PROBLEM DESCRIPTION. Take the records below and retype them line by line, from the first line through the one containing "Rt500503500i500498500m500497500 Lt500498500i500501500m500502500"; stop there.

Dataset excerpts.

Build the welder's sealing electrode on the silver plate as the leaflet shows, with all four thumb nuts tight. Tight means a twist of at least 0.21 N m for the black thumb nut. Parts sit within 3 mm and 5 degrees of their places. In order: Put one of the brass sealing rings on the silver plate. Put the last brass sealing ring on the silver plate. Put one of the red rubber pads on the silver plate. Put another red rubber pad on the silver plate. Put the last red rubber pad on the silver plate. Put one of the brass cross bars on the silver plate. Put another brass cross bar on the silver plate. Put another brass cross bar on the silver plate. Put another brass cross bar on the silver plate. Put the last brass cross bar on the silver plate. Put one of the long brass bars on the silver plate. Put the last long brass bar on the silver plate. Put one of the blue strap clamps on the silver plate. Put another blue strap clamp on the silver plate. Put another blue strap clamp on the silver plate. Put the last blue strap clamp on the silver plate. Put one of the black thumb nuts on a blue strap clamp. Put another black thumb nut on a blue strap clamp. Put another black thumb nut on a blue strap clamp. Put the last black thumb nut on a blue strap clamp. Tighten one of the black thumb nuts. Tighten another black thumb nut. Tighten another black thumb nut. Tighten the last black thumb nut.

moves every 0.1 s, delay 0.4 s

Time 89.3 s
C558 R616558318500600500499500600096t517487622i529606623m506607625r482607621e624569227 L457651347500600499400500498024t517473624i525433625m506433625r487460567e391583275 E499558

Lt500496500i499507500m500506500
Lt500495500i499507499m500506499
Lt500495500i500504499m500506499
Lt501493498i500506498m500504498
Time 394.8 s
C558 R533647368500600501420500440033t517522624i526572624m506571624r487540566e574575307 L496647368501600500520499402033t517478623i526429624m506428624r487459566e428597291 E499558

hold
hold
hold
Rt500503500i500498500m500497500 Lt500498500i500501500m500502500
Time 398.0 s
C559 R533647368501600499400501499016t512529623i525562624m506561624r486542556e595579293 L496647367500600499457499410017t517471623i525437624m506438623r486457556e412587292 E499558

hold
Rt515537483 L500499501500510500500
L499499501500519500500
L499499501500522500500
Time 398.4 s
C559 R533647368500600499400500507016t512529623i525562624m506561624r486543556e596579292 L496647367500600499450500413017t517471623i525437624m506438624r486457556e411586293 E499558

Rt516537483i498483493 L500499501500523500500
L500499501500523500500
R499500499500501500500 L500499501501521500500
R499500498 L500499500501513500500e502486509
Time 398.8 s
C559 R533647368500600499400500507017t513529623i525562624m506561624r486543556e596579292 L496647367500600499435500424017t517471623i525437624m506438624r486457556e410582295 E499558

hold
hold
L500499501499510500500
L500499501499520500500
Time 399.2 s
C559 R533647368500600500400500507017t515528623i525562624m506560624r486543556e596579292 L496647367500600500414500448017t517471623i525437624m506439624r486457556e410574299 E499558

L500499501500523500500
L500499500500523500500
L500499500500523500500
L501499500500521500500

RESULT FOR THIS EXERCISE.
Build the welder's sealing electrode on the silver plate as the leaflet shows, with all four thumb nuts tight. Tight means a twist of at least 0.21 N m for the black thumb nut. Parts sit within 3 mm and 5 degrees of their places. In order: Put one of the brass sealing rings on the silver plate. Put the last brass sealing ring on the silver plate. Put one of the red rubber pads on the silver plate. Put another red rubber pad on the silver plate. Put the last red rubber pad on the silver plate. Put one of the brass cross bars on the silver plate. Put another brass cross bar on the silver plate. Put another brass cross bar on the silver plate. Put another brass cross bar on the silver plate. Put the last brass cross bar on the silver plate. Put one of the long brass bars on the silver plate. Put the last long brass bar on the silver plate. Put one of the blue strap clamps on the silver plate. Put another blue strap clamp on the silver plate. Put another blue strap clamp on the silver plate. Put the last blue strap clamp on the silver plate. Put one of the black thumb nuts on a blue strap clamp. Put another black thumb nut on a blue strap clamp. Put another black thumb nut on a blue strap clamp. Put the last black thumb nut on a blue strap clamp. Tighten one of the black thumb nuts. Tighten another black thumb nut. Tighten another black thumb nut. Tighten the last black thumb nut.

moves every 0.1 s, delay 0.4 s

Time 89.3 s
C558 R616558318500600500499500600096t517487622i529606623m506607625r482607621e624569227 L457651347500600499400500498024t517473624i525433625m506433625r487460567e391583275 E499558

Lt500496500i499507500m500506500
Lt500495500i499507499m500506499
Lt500495500i500504499m500506499
Lt501493498i500506498m500504498
Time 394.8 s
C558 R533647368500600501420500440033t517522624i526572624m506571624r487540566e574575307 L496647368501600500520499402033t517478623i526429624m506428624r487459566e428597291 E499558

hold
hold
hold
Rt500503500i500498500m500497500 Lt500498500i500501500m500502500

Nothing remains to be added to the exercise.